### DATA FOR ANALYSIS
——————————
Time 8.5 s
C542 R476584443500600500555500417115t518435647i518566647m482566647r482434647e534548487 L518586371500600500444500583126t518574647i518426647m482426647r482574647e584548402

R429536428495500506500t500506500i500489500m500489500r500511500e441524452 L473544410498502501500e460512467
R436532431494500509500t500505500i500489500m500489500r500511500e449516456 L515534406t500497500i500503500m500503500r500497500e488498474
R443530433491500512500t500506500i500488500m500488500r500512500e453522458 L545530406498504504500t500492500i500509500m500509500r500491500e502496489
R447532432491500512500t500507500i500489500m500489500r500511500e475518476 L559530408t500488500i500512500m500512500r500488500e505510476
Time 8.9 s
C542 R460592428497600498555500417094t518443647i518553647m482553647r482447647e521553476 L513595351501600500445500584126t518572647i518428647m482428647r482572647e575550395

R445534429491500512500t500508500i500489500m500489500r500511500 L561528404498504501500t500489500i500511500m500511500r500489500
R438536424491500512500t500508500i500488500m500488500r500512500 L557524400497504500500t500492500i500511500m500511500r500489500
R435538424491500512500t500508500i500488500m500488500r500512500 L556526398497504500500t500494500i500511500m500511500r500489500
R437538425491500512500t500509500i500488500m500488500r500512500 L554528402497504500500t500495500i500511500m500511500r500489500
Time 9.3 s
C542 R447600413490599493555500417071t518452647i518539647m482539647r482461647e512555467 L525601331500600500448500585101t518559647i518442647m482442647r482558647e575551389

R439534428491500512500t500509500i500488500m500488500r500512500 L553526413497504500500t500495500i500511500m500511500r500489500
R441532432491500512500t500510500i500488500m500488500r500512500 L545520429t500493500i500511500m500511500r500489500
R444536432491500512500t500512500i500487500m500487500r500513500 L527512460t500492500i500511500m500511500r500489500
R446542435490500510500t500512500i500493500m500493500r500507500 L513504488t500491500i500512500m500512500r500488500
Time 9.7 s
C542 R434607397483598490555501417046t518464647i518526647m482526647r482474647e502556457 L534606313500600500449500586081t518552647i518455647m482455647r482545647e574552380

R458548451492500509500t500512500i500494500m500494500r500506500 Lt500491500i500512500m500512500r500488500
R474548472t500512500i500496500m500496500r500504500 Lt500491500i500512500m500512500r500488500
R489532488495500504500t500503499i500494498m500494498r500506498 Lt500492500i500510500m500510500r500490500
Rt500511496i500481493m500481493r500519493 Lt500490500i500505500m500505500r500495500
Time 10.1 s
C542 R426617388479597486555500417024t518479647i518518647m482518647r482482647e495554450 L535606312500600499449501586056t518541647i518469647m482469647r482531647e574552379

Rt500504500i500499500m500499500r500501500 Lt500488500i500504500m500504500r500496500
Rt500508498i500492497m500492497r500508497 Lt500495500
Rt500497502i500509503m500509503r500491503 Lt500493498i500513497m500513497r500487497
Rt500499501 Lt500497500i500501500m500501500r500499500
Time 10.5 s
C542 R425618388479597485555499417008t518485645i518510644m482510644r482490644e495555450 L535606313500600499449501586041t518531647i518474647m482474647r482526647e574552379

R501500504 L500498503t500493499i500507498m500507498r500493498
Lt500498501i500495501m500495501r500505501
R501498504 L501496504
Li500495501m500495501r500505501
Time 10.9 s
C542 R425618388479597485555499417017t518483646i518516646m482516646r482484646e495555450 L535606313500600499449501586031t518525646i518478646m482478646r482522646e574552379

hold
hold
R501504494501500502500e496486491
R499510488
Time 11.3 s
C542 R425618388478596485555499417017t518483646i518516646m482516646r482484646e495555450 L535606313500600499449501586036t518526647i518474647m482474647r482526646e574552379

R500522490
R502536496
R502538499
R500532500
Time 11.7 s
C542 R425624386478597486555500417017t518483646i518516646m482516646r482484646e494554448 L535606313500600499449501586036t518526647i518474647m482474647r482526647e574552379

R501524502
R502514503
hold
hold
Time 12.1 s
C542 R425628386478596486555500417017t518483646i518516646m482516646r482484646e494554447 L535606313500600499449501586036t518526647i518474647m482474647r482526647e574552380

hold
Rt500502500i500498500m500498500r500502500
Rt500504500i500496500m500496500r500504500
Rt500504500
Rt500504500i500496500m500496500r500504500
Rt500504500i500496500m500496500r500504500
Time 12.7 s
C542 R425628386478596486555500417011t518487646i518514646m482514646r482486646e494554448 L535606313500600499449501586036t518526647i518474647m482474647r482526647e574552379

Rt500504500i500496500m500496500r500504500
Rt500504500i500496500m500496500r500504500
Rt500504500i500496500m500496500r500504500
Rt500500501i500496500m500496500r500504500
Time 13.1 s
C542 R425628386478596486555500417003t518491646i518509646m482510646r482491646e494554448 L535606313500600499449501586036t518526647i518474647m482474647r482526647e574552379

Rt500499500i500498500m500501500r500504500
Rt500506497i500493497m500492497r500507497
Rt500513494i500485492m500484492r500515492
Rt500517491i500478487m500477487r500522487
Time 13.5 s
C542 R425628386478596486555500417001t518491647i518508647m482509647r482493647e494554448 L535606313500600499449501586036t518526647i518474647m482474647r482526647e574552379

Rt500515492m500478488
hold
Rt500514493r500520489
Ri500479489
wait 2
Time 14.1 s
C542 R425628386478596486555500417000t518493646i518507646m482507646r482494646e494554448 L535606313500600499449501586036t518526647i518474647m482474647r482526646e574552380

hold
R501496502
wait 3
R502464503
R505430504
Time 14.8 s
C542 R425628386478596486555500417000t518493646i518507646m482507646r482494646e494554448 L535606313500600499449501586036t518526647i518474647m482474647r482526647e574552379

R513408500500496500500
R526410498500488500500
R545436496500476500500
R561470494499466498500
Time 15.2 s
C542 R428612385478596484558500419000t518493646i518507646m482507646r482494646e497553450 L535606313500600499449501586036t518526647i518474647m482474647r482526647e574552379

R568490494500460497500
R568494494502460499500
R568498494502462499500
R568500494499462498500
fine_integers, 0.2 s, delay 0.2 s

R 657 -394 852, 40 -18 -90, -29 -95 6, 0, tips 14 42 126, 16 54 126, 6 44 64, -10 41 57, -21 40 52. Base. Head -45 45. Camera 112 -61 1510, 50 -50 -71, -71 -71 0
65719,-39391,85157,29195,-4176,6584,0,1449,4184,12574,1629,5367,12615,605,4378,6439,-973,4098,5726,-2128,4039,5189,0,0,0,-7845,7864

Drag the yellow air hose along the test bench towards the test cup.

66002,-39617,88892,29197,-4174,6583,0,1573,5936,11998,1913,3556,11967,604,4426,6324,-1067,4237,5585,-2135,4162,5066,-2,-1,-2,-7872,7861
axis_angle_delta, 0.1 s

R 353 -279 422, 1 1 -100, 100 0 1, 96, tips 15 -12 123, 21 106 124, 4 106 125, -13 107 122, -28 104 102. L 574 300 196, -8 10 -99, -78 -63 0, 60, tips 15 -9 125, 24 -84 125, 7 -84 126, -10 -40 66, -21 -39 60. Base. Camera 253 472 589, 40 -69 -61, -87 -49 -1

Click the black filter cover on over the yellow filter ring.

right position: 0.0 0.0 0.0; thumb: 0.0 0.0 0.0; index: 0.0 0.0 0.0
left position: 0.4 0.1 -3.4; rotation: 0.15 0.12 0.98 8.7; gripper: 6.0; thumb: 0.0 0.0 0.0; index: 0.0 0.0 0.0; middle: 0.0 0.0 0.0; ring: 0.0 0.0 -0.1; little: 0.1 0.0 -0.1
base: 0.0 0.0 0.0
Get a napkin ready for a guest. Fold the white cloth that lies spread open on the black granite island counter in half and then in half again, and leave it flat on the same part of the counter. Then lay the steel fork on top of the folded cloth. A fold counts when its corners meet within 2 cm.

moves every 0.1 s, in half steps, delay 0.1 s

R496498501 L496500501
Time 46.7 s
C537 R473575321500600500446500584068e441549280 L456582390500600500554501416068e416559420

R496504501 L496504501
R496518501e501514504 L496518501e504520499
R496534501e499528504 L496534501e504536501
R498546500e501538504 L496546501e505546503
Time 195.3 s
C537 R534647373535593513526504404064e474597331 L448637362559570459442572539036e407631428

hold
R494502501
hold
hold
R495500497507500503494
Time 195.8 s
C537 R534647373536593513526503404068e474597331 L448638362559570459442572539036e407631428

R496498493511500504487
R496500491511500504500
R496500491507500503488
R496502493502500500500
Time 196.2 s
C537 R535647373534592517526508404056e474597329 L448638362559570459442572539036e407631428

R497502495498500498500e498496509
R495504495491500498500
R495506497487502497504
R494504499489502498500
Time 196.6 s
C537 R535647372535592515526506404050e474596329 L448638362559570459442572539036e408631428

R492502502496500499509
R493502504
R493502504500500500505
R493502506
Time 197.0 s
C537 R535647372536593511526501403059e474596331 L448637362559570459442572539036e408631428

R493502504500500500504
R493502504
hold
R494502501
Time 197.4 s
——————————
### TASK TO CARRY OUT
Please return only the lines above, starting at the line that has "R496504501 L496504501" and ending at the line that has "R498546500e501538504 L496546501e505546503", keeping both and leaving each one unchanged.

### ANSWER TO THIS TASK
R496504501 L496504501
R496518501e501514504 L496518501e504520499
R496534501e499528504 L496534501e504536501
R498546500e501538504 L496546501e505546503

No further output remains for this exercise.